As a company looking to reduce costs and thinking you might be over invested in printing and copying, what is your definition of managed services (print)?

We run with this as a good definition:

"...the active management and optimization of document output devices and related business processes..."

Your variation is more accurate than anyone else's, so define, write it down and measure offerings against it.


There should be two basic goals: Cost reduction and/or convenience.  You must know (and share) your existing costs and the processes involved with the care and feeding of your fleet, no matter the size.

DIY or DIFM(Do It For Me) -

Once you've defined your MpS and set a base set of goals, consider the options of doing it yourself vs. engaging a dealer.  Beware, this should not be a simple hard cost TCO/ROI decision look at who is doing what and if they enjoy the process.  Convenience is a big factor and as difficult as it is to measure and quantify, it should be done.  Nobody said running a business was all spreadsheets.

For instance:

If what you want is an automated toner delivery system, then do just that.  Place the call to Staples and get them to help you easily order toner cartridges - done deal.

Suppose you're looking to manage your naturally occurring reduction in print, you can get a bit more cosmopolitan and pull together an internal team(could be of 1) charged with presenting x percentage cost reduction.

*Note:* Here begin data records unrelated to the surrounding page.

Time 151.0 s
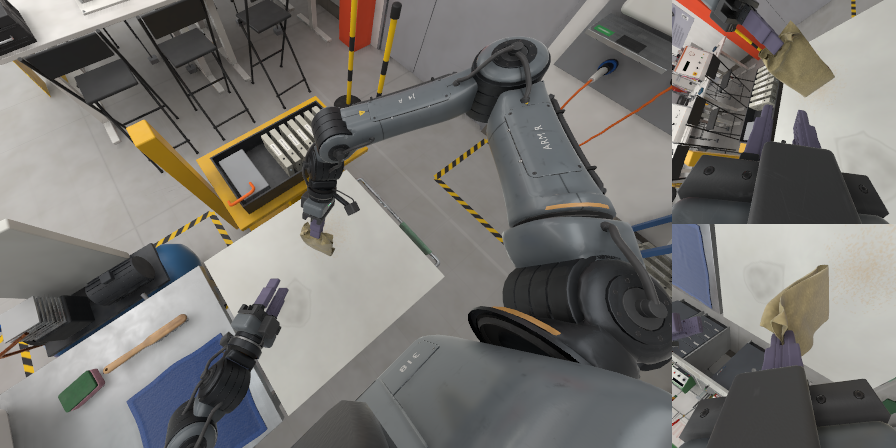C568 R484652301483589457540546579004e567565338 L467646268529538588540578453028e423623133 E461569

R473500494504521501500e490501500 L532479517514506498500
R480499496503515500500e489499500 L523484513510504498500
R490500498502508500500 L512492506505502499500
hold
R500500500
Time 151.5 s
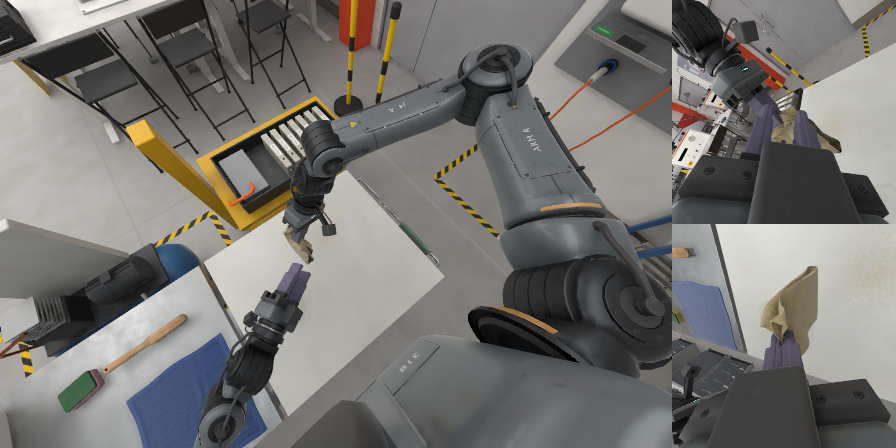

Look, this isn't a 4-day, $2000.00/hr session - every business owner/manager/office administrator can put the above points together in about 45 minutes.  Time well spent on your part and never expected by the many managed services (print) suitors, plying their wears and lining up at your door.

Just do it.

But if you would like help, if you understand your blind spots in navigating the waters of outsourcing vs. insourcing, if you're a bit chaffed from sales pitch after sales pitch camouflaged as information designed to 'help you make a more informed' decision from a 'trusted adviser' - drop us an email:

BONUS - Yippee!

The Tool -

Service providers exist in all shapes, all sizes, at every level of operational maturity.  Below is a tool we use with clients when matching outsourced resources to internal requirements.  Initially, we ask each client to position themselves along the continuum and then plot their existing suppliers/vendors.

What about Workflow?

It is our belief that workflow falls under the definition of managed services(print) many providers do not share this view; they see 'workflow' synonymous with software.  Regardless, when your definition of Managed Services(print) is remotely visionary, you'll recognize that most of your high costs are related to a archaic workflow or process - clogged by paper.